An example of a nested lexical scope would be e.g.:

1  def outer():
2      spam = 'bacon'
3      def printspam():
4          print spam
5      printspam()

1: Defines an outer function
2: creates a variable, spam, that is local to outer
3: creates a lexically nested function, printspam
4: If you do from __future__ import nested_scopes,
   this line prints the contents of the variable spam
   set in the lexically enclosing scope on line 2.
   In traditional Python this would raise a NameError
   since spam isn't in the local or the global 
   namespace.

hth,
-- bjorn
   

-----Original Message-----
From: Stephen R. Figgins [mailto:fig at monitor.net]
Sent: Wednesday, April 18, 2001 5:18 PM
To: python-list at python.org
Subject: Confused about nested scoping


I seem to be misunderstanding what nested scopes do. 

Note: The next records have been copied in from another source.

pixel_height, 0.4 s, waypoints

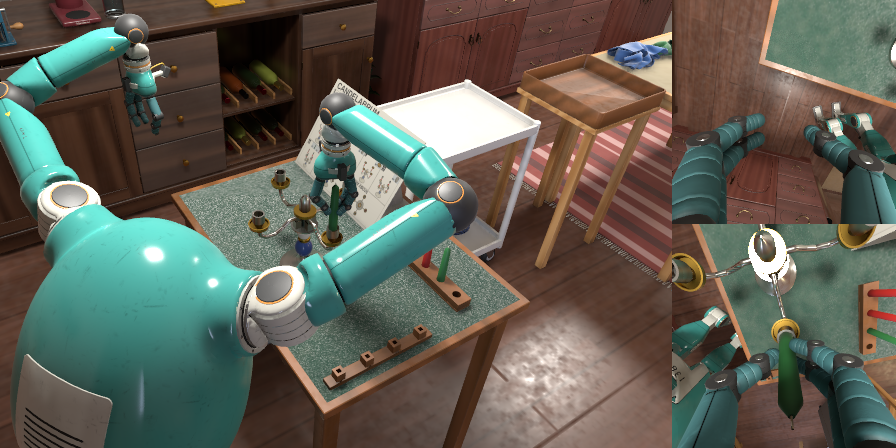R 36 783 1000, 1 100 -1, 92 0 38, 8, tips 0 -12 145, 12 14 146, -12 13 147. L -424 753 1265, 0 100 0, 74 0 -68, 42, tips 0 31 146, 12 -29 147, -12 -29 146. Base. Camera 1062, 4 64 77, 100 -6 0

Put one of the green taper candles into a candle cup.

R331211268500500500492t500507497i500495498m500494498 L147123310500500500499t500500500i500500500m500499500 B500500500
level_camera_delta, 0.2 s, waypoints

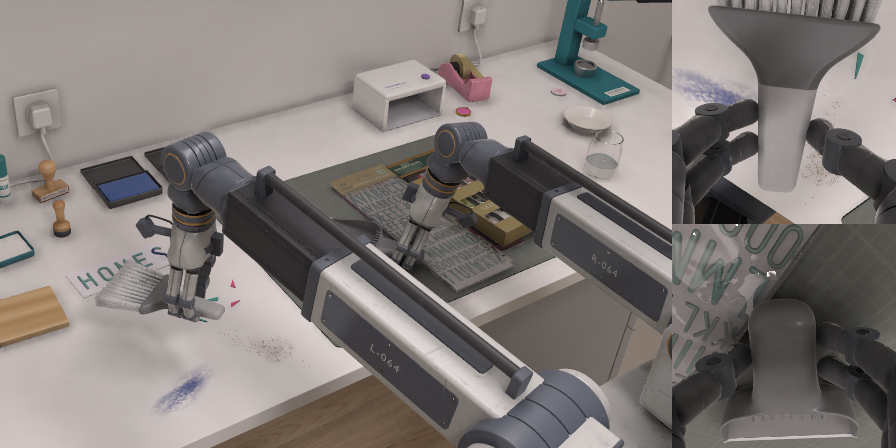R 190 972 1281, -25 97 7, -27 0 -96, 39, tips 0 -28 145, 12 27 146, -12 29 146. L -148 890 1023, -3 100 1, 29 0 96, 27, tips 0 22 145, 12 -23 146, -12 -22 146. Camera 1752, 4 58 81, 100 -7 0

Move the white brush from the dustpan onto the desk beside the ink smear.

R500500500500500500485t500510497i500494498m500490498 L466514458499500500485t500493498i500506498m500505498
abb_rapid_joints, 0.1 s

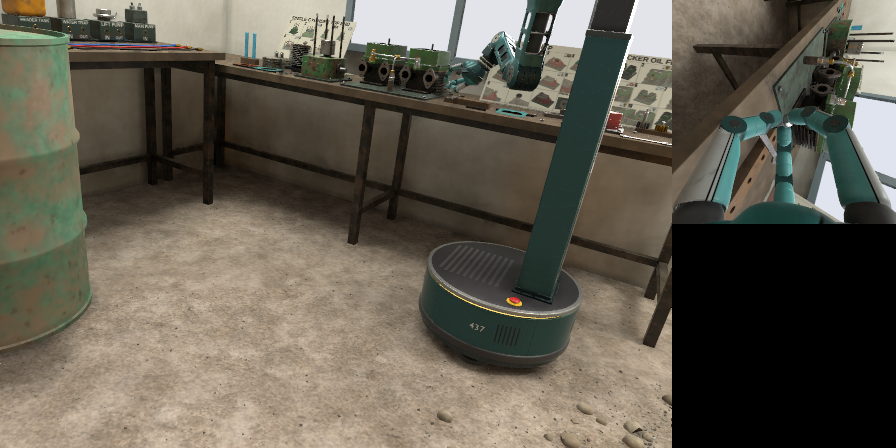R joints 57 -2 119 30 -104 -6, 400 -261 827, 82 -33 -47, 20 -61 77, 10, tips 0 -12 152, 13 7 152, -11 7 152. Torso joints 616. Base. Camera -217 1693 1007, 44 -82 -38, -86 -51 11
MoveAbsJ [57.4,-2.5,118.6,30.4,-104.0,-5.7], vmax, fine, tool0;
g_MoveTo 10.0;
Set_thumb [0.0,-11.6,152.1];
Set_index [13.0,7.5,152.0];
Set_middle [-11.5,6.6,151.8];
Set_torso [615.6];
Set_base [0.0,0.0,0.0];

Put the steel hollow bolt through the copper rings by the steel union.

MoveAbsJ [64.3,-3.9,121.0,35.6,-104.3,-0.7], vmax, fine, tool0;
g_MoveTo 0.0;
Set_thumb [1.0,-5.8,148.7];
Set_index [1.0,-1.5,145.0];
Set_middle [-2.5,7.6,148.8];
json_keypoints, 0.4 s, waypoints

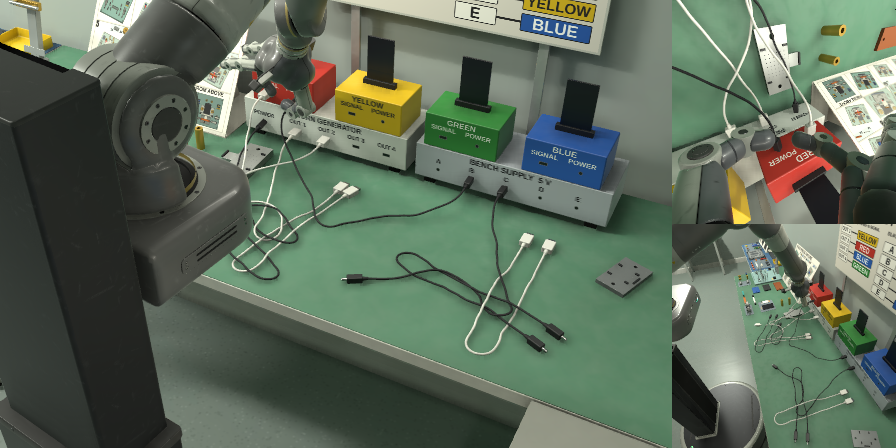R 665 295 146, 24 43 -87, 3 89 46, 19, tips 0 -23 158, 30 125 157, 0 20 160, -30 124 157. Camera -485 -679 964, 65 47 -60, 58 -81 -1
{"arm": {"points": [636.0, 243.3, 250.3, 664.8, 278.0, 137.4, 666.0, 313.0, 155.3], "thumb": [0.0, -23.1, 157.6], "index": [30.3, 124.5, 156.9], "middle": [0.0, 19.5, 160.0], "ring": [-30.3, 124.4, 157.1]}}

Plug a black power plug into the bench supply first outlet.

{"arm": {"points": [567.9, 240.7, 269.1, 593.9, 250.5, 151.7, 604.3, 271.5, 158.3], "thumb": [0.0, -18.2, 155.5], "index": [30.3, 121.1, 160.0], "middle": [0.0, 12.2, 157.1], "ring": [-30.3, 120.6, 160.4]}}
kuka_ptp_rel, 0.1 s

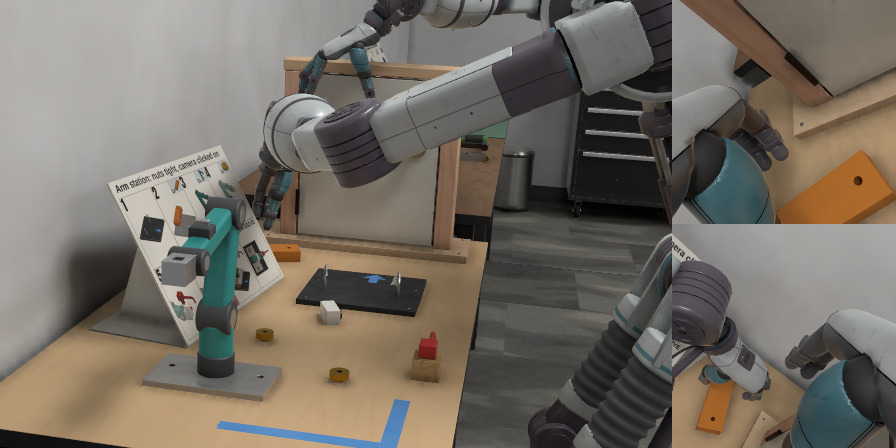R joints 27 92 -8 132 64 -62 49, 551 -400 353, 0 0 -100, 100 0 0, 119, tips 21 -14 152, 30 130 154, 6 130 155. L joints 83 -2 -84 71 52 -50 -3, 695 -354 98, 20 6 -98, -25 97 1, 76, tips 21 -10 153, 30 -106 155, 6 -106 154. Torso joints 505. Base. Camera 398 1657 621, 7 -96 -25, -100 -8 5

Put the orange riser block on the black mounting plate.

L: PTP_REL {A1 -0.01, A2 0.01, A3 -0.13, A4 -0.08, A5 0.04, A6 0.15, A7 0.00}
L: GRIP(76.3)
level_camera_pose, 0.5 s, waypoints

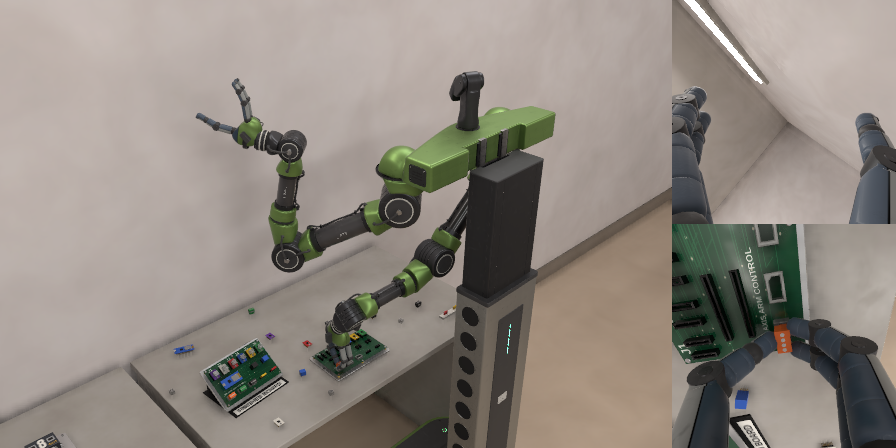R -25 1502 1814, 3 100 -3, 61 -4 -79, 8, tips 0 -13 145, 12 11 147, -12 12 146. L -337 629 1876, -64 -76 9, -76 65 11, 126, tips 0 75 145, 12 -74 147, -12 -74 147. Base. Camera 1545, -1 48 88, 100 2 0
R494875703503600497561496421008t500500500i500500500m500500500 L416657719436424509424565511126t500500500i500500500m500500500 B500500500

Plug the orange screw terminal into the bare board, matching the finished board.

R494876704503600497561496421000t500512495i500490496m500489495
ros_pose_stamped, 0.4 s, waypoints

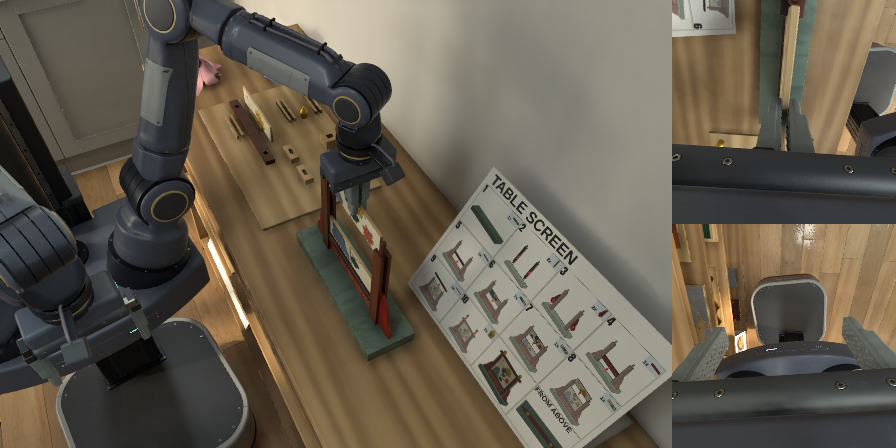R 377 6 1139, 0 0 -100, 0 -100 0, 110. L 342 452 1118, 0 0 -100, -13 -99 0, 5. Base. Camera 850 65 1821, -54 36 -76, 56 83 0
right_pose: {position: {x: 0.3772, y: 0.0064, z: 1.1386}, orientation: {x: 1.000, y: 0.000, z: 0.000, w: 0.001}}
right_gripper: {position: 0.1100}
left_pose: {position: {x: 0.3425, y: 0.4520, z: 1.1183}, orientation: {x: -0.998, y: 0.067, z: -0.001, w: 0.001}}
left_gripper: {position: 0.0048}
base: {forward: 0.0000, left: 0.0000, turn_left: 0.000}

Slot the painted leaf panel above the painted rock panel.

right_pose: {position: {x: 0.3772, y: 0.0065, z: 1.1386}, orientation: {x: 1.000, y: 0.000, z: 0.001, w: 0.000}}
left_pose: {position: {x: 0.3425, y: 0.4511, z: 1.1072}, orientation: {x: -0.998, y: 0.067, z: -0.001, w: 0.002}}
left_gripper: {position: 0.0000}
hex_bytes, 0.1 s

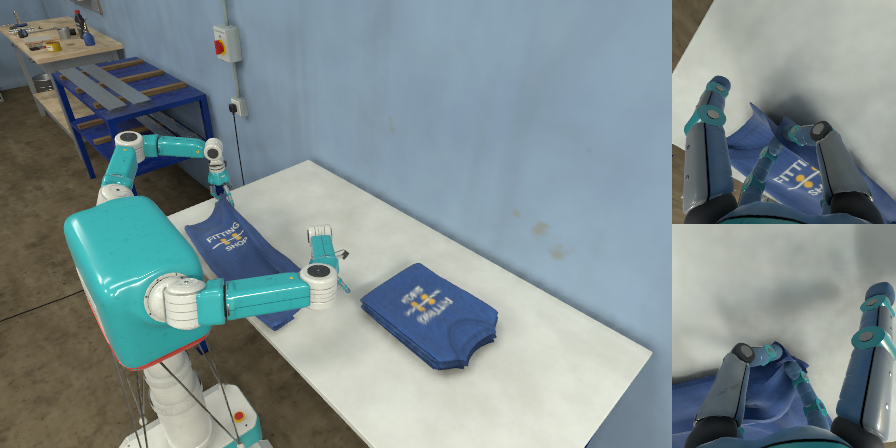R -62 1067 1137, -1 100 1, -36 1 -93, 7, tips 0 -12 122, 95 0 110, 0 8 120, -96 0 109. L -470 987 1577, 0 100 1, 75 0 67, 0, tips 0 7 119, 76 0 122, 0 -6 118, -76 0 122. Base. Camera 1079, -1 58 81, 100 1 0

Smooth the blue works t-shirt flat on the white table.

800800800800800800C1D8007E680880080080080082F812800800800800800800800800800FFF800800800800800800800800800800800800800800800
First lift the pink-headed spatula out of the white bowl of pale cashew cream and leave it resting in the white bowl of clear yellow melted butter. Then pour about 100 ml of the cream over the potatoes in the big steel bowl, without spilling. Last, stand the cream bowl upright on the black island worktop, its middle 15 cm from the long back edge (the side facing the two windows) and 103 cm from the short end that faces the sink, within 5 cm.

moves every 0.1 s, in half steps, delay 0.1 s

>From AMK's summary of 2.1 changes: 

  Put simply, when a given variable name is not assigned a value
  within a function (by an assignment, or the def, class, or import
  statements), references to the variable will be looked up in the
  local namespace of the enclosing scope. 

Here is what I tried: 

from __future__ import nested_scopes

def printspam():
	print "spam has value %s" % (spam)

def scopetest():
        spam = 'bacon'
	printspam()

spam = 'eggs'
printspam()
scopetest()


I figured without nested scopes I would get 

  spam has value eggs
  spam has value eggs

But I thought with nested scopes I would get 

  spam has value eggs
  spam has value bacon

Because the second printspam's enclosing scope would be that of
scopetest in which I had reassigned spam.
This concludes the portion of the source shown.